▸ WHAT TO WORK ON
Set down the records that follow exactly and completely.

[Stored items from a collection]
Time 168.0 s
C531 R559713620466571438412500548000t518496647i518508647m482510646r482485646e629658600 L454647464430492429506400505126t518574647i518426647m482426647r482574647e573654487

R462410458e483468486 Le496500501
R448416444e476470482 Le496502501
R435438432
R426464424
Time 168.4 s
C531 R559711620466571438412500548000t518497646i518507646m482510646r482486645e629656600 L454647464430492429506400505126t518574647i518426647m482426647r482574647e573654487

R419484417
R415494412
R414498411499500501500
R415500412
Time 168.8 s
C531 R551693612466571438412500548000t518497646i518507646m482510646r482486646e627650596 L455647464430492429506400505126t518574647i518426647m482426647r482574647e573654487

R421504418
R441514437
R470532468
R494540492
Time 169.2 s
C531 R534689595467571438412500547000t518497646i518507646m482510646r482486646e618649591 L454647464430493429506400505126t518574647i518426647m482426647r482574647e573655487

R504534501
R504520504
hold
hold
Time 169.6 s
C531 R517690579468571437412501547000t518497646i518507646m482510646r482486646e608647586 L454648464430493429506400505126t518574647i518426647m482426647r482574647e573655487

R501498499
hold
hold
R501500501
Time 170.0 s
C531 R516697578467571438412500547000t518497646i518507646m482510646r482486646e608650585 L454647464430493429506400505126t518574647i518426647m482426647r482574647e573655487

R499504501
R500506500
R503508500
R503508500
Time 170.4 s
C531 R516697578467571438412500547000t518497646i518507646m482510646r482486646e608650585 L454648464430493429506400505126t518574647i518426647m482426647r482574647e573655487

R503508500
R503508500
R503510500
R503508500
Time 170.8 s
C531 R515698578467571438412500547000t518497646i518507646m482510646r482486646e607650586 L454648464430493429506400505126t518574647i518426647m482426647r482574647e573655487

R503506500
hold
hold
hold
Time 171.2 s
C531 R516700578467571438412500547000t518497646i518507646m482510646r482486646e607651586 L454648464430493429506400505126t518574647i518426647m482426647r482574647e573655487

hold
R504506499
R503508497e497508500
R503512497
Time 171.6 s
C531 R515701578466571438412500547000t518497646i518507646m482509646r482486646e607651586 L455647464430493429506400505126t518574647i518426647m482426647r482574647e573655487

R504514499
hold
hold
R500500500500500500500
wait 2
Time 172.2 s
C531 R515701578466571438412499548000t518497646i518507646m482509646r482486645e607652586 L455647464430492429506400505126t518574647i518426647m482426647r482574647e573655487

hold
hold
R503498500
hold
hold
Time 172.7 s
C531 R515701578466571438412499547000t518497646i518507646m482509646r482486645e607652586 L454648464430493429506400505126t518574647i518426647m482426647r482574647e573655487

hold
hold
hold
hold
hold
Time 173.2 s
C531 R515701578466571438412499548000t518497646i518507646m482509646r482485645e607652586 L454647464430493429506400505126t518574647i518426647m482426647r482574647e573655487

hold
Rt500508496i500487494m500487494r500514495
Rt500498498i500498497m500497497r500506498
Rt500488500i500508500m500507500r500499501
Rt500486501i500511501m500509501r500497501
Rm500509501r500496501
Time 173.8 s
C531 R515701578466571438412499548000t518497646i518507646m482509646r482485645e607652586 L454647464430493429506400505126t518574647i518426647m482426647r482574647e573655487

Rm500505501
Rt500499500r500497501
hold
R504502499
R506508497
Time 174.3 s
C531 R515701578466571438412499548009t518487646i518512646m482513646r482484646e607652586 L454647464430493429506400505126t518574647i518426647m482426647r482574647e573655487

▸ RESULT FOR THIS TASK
Time 168.0 s
C531 R559713620466571438412500548000t518496647i518508647m482510646r482485646e629658600 L454647464430492429506400505126t518574647i518426647m482426647r482574647e573654487

R462410458e483468486 Le496500501
R448416444e476470482 Le496502501
R435438432
R426464424
Time 168.4 s
C531 R559711620466571438412500548000t518497646i518507646m482510646r482486645e629656600 L454647464430492429506400505126t518574647i518426647m482426647r482574647e573654487

R419484417
R415494412
R414498411499500501500
R415500412
Time 168.8 s
C531 R551693612466571438412500548000t518497646i518507646m482510646r482486646e627650596 L455647464430492429506400505126t518574647i518426647m482426647r482574647e573654487

R421504418
R441514437
R470532468
R494540492
Time 169.2 s
C531 R534689595467571438412500547000t518497646i518507646m482510646r482486646e618649591 L454647464430493429506400505126t518574647i518426647m482426647r482574647e573655487

R504534501
R504520504
hold
hold
Time 169.6 s
C531 R517690579468571437412501547000t518497646i518507646m482510646r482486646e608647586 L454648464430493429506400505126t518574647i518426647m482426647r482574647e573655487

R501498499
hold
hold
R501500501
Time 170.0 s
C531 R516697578467571438412500547000t518497646i518507646m482510646r482486646e608650585 L454647464430493429506400505126t518574647i518426647m482426647r482574647e573655487

R499504501
R500506500
R503508500
R503508500
Time 170.4 s
C531 R516697578467571438412500547000t518497646i518507646m482510646r482486646e608650585 L454648464430493429506400505126t518574647i518426647m482426647r482574647e573655487

R503508500
R503508500
R503510500
R503508500
Time 170.8 s
C531 R515698578467571438412500547000t518497646i518507646m482510646r482486646e607650586 L454648464430493429506400505126t518574647i518426647m482426647r482574647e573655487

R503506500
hold
hold
hold
Time 171.2 s
C531 R516700578467571438412500547000t518497646i518507646m482510646r482486646e607651586 L454648464430493429506400505126t518574647i518426647m482426647r482574647e573655487

hold
R504506499
R503508497e497508500
R503512497
Time 171.6 s
C531 R515701578466571438412500547000t518497646i518507646m482509646r482486646e607651586 L455647464430493429506400505126t518574647i518426647m482426647r482574647e573655487

R504514499
hold
hold
R500500500500500500500
wait 2
Time 172.2 s
C531 R515701578466571438412499548000t518497646i518507646m482509646r482486645e607652586 L455647464430492429506400505126t518574647i518426647m482426647r482574647e573655487

hold
hold
R503498500
hold
hold
Time 172.7 s
C531 R515701578466571438412499547000t518497646i518507646m482509646r482486645e607652586 L454648464430493429506400505126t518574647i518426647m482426647r482574647e573655487

hold
hold
hold
hold
hold
Time 173.2 s
C531 R515701578466571438412499548000t518497646i518507646m482509646r482485645e607652586 L454647464430493429506400505126t518574647i518426647m482426647r482574647e573655487

hold
Rt500508496i500487494m500487494r500514495
Rt500498498i500498497m500497497r500506498
Rt500488500i500508500m500507500r500499501
Rt500486501i500511501m500509501r500497501
Rm500509501r500496501
Time 173.8 s
C531 R515701578466571438412499548000t518497646i518507646m482509646r482485645e607652586 L454647464430493429506400505126t518574647i518426647m482426647r482574647e573655487

Rm500505501
Rt500499500r500497501
hold
R504502499
R506508497
Time 174.3 s
C531 R515701578466571438412499548009t518487646i518512646m482513646r482484646e607652586 L454647464430493429506400505126t518574647i518426647m482426647r482574647e573655487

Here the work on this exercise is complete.